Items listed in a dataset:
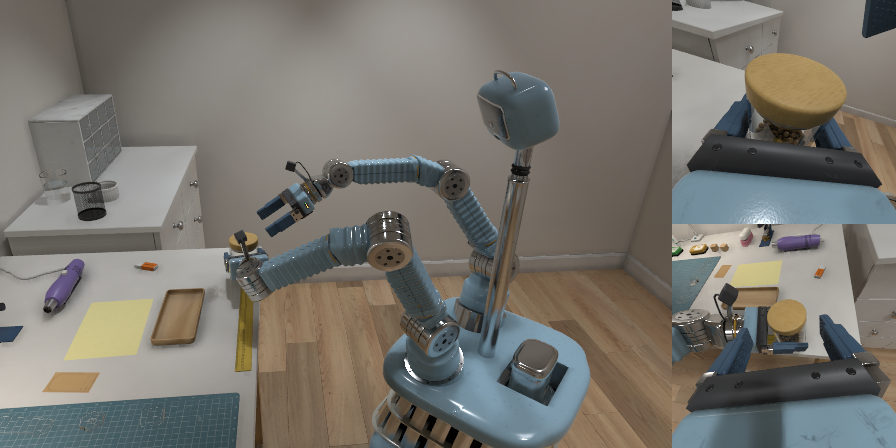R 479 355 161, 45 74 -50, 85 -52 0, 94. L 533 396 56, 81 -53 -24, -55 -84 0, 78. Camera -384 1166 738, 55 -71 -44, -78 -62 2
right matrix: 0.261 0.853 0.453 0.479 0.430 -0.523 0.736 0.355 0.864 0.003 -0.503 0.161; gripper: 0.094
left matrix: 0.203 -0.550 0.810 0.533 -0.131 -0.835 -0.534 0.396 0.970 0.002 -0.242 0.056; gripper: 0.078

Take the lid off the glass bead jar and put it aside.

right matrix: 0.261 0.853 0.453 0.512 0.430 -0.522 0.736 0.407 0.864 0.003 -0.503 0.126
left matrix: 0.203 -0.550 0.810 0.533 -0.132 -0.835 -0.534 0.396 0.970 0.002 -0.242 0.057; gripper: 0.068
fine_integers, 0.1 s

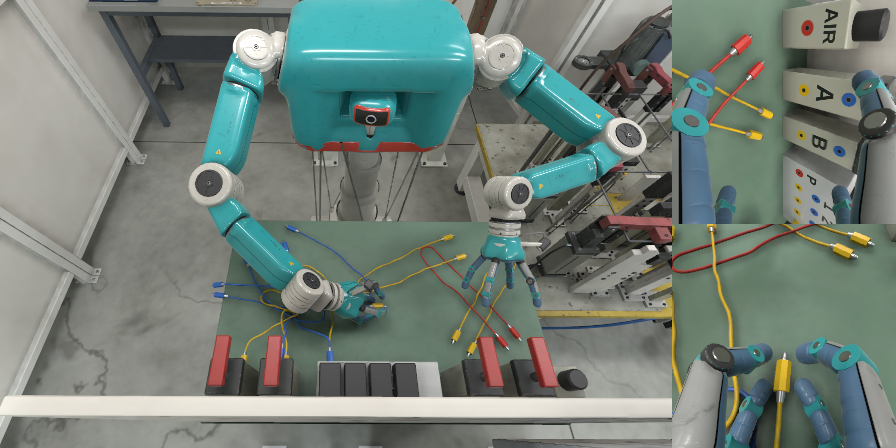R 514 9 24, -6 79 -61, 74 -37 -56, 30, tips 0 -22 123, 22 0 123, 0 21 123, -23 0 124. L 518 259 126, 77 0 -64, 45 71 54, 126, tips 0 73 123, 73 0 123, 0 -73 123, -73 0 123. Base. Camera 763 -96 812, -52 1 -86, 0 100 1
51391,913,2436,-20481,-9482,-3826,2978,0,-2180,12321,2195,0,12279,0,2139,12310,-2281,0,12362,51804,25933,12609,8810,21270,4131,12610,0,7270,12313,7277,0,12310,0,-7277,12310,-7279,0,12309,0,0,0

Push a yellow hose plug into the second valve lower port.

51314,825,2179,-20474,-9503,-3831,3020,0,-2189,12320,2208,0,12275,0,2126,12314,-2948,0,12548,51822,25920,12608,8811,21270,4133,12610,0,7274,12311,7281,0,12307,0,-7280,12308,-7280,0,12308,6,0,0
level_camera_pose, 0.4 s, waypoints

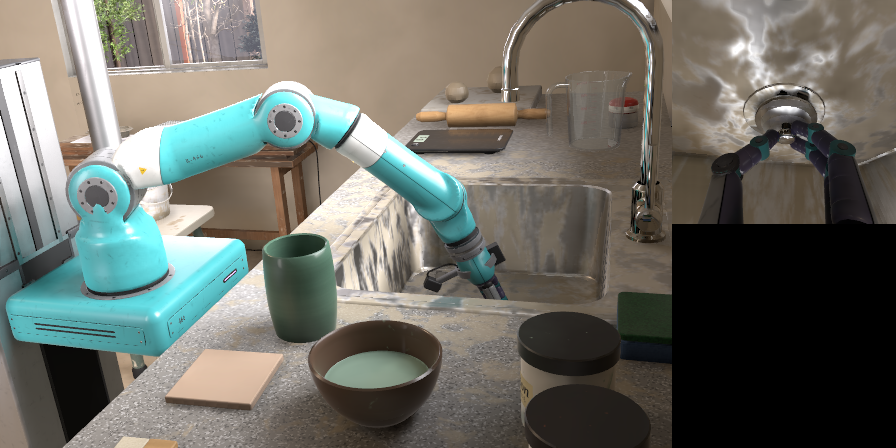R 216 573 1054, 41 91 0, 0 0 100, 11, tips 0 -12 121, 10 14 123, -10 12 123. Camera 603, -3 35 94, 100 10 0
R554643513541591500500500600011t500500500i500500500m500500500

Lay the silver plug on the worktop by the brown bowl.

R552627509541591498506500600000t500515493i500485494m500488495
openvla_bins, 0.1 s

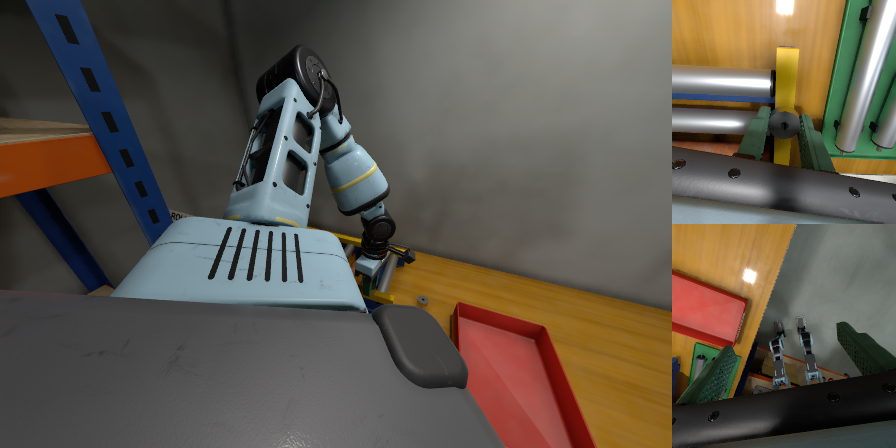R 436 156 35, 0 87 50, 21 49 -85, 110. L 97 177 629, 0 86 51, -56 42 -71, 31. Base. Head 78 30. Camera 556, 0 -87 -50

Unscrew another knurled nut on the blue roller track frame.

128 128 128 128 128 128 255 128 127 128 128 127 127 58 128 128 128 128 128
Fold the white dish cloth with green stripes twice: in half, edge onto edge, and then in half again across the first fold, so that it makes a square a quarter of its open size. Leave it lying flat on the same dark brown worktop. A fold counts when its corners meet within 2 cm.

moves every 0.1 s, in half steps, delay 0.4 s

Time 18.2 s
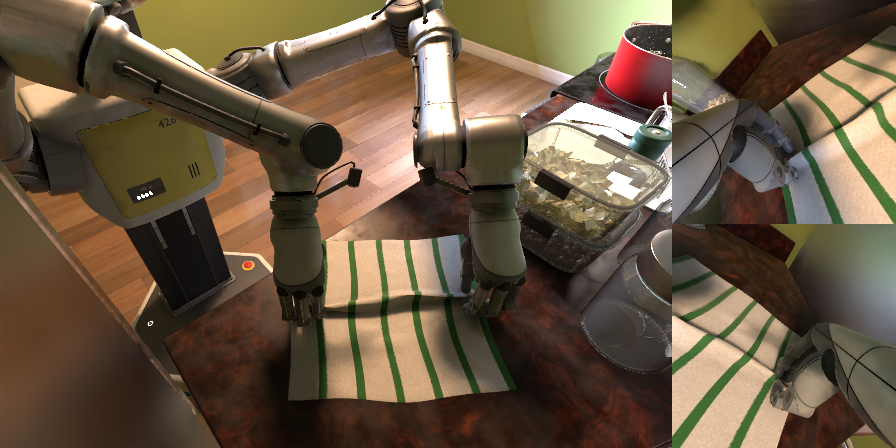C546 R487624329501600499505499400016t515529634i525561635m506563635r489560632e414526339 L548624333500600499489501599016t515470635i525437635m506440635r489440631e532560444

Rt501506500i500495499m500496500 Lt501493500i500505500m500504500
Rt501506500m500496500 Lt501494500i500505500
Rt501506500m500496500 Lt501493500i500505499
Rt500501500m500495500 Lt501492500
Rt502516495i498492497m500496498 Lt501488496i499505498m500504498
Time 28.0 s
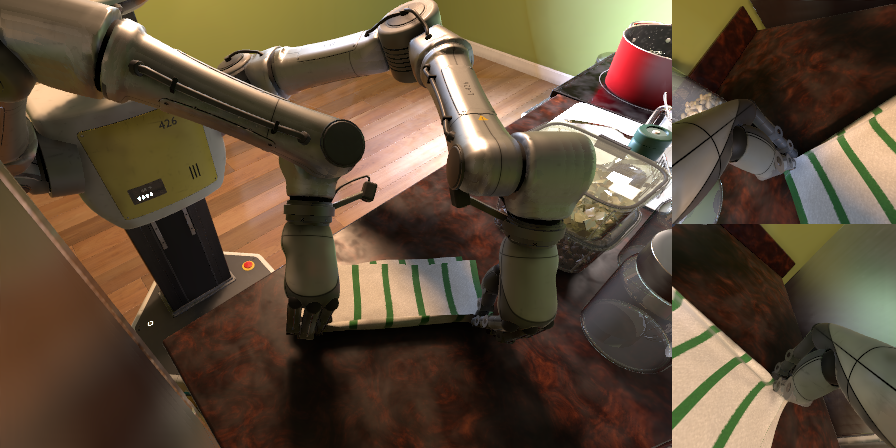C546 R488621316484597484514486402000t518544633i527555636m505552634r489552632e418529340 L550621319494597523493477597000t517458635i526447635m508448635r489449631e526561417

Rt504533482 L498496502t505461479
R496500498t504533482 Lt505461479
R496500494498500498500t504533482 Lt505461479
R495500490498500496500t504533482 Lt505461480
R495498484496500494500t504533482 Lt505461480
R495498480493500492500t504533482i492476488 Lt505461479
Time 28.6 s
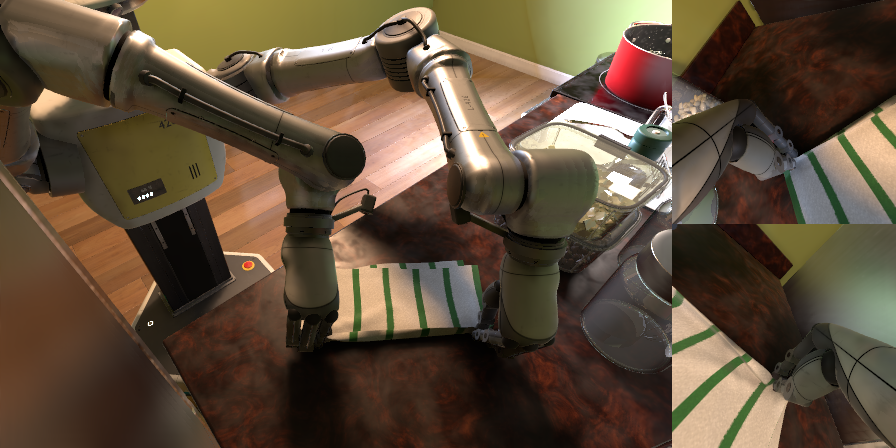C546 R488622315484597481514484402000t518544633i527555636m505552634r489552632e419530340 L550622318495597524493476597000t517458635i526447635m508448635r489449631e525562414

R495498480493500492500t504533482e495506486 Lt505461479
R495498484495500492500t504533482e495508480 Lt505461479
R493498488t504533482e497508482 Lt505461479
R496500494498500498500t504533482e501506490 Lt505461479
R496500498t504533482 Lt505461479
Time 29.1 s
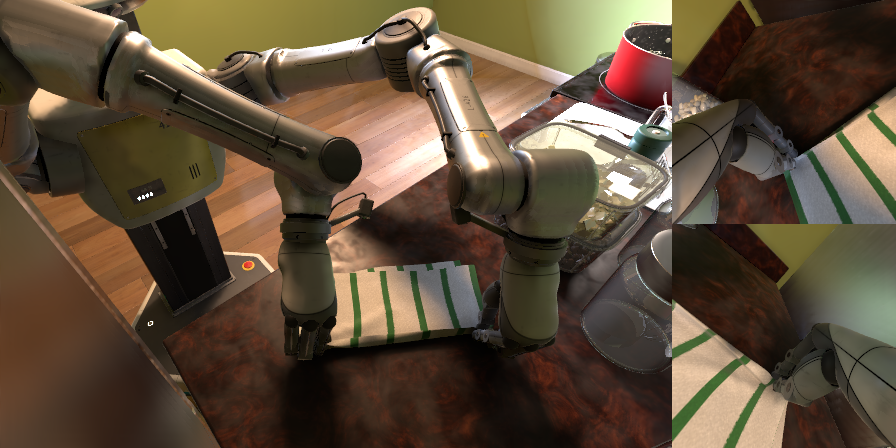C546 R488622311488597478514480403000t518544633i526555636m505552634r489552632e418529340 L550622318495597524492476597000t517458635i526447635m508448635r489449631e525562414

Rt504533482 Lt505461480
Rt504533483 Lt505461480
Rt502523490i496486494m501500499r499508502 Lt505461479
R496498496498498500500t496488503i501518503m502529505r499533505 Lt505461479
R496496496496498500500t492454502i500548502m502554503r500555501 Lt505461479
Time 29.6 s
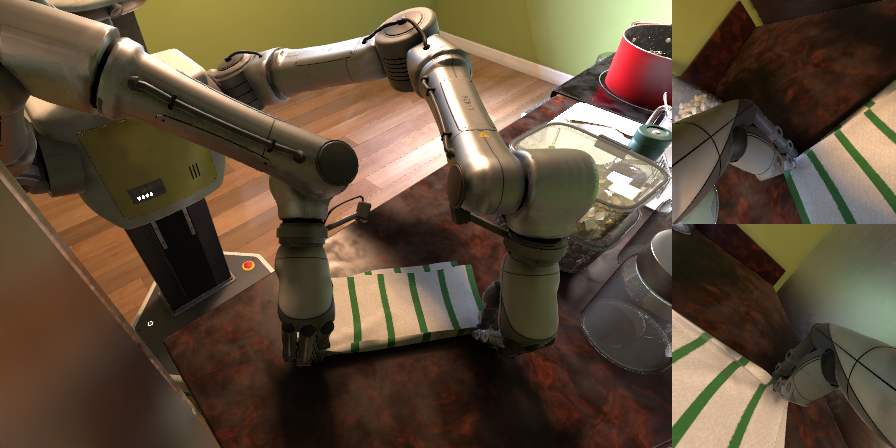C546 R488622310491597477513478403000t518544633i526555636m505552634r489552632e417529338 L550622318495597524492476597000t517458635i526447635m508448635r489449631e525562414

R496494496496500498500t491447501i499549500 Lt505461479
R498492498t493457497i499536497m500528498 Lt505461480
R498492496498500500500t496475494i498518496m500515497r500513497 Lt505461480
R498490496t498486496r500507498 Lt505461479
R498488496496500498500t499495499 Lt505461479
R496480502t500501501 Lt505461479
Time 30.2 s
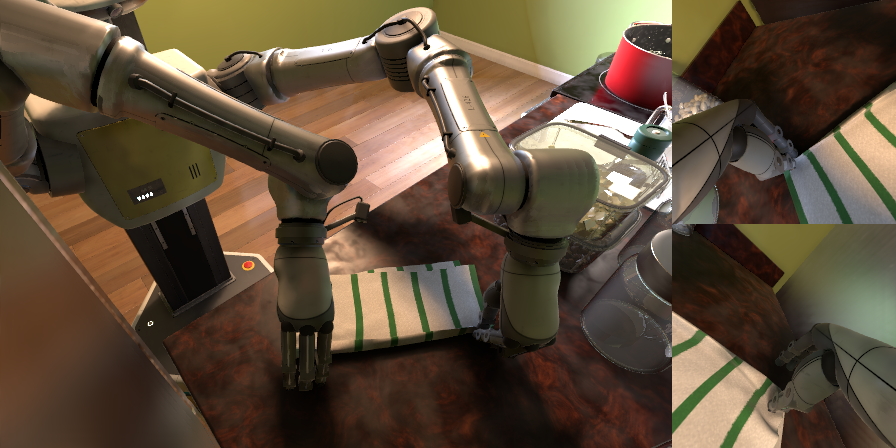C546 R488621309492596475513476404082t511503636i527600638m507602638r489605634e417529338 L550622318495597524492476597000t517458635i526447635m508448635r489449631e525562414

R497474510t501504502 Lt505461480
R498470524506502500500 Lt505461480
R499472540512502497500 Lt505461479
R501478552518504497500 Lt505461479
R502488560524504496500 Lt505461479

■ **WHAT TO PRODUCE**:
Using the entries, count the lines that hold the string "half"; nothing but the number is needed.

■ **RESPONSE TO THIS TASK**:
2